How to build the ultimate MythTV box
2nd Apr 2009 | 09:00
Custom build great-looking kit to put next to your television set
MythTV is a software project that's so staggeringly complex and supremely capable that we could write a 12-volume encyclopaedia on its use that would still need bi-annual updates. But the software is only half the story.
You may start out using your ordinary desktop machine for MythTV experimentation, but as soon as you get hooked, you're going to want some custom-built kit to put next to your television set.
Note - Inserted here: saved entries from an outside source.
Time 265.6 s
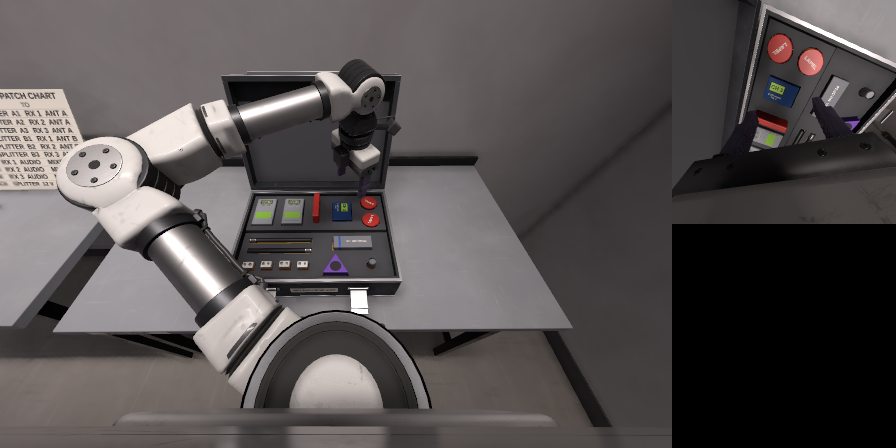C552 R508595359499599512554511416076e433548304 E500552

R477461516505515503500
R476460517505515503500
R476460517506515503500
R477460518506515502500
The problem is that not only do you have to run the usual gauntlet of Linux compatibility, you've also got to consider hardware that works well with MythTV. When you combine this with a requirement for a discreet, quiet case that can fit enough processing power to record and playback multiple television streams, you've got a puzzle almost as complex as the software. And it's a puzzle that we're attempting to solve here, as we pick out the best and most cost-effective components we can find to build the ultimate MythTV box.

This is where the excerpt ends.